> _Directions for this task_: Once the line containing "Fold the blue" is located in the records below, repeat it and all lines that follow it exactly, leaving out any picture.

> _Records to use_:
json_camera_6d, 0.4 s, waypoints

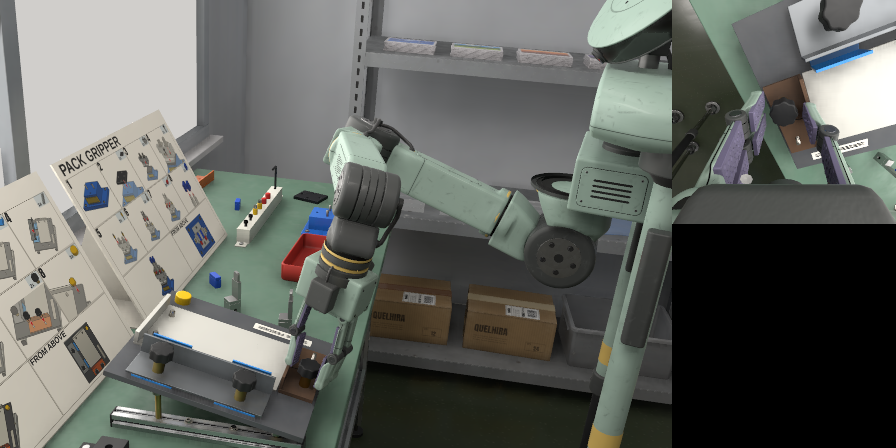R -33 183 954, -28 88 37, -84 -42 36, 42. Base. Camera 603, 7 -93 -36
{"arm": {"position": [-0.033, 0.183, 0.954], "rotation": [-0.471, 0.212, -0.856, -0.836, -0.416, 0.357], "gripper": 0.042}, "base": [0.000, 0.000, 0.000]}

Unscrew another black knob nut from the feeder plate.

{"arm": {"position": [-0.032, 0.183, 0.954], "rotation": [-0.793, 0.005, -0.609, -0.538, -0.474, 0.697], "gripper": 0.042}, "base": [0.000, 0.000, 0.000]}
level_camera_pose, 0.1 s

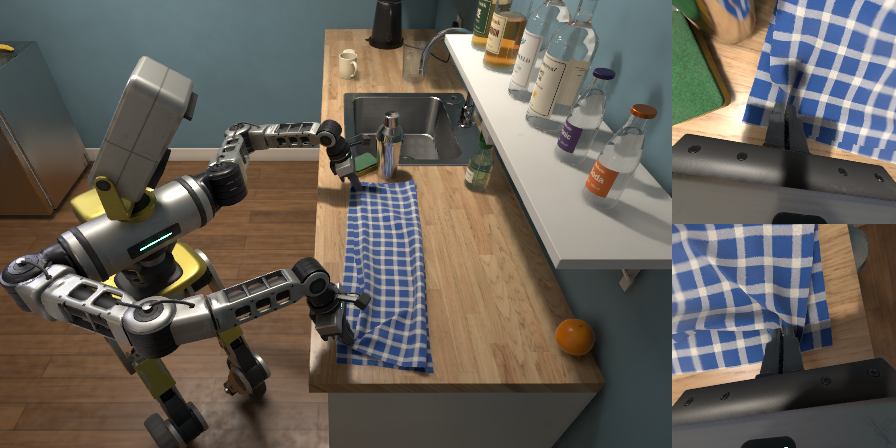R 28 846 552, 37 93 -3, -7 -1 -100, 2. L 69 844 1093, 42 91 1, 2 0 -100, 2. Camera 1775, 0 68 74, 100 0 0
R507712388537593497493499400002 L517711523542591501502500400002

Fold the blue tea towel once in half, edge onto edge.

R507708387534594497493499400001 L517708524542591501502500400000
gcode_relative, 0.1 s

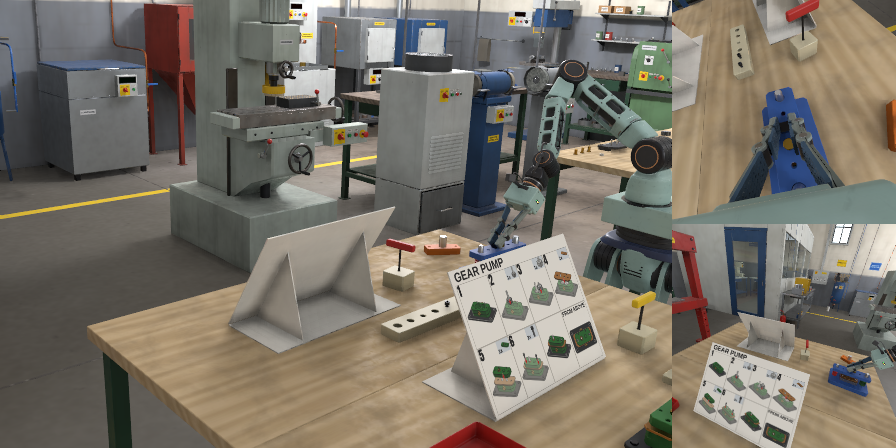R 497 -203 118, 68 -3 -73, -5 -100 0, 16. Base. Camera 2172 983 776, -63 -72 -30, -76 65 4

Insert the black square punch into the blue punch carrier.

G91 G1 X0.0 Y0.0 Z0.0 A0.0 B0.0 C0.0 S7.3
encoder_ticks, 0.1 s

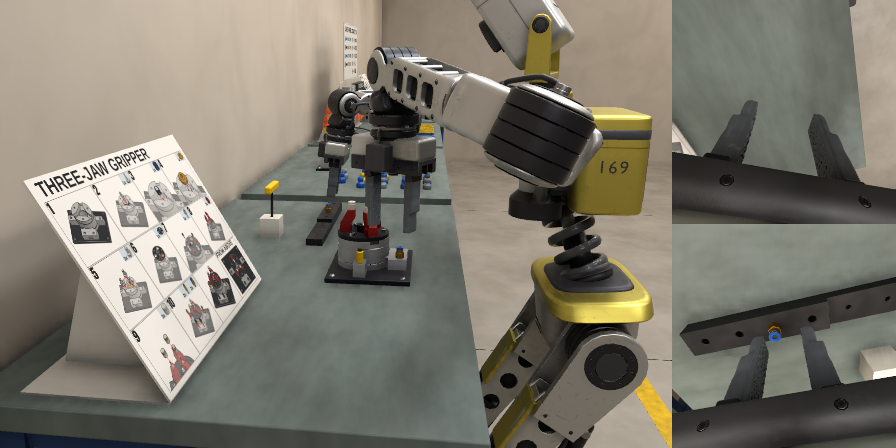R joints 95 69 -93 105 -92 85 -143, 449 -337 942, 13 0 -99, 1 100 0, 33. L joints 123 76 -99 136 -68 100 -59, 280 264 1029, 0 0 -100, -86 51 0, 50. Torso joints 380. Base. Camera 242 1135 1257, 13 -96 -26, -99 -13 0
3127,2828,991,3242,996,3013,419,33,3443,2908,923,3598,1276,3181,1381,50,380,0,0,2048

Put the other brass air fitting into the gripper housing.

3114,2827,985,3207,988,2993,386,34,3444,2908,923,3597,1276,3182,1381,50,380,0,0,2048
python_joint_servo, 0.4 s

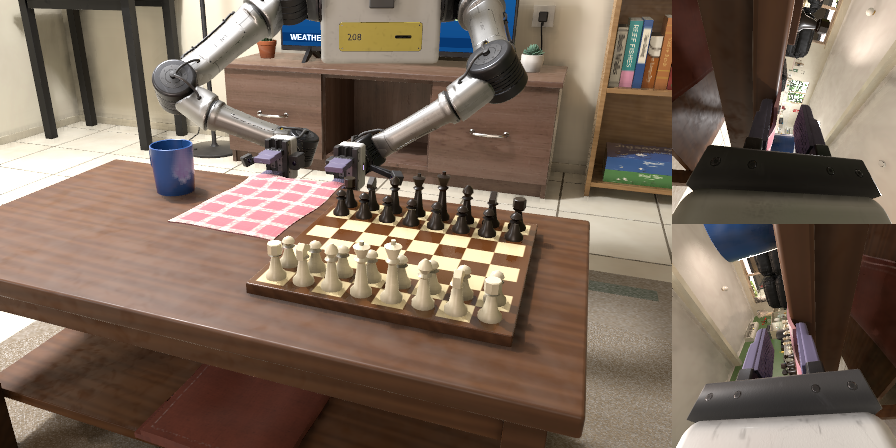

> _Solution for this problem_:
Fold the blue tea towel once in half, edge onto edge.

R507708387534594497493499400001 L517708524542591501502500400000
gcode_relative, 0.1 s

R 497 -203 118, 68 -3 -73, -5 -100 0, 16. Base. Camera 2172 983 776, -63 -72 -30, -76 65 4

Insert the black square punch into the blue punch carrier.

G91 G1 X0.0 Y0.0 Z0.0 A0.0 B0.0 C0.0 S7.3
encoder_ticks, 0.1 s

R joints 95 69 -93 105 -92 85 -143, 449 -337 942, 13 0 -99, 1 100 0, 33. L joints 123 76 -99 136 -68 100 -59, 280 264 1029, 0 0 -100, -86 51 0, 50. Torso joints 380. Base. Camera 242 1135 1257, 13 -96 -26, -99 -13 0
3127,2828,991,3242,996,3013,419,33,3443,2908,923,3598,1276,3181,1381,50,380,0,0,2048

Put the other brass air fitting into the gripper housing.

3114,2827,985,3207,988,2993,386,34,3444,2908,923,3597,1276,3182,1381,50,380,0,0,2048
python_joint_servo, 0.4 s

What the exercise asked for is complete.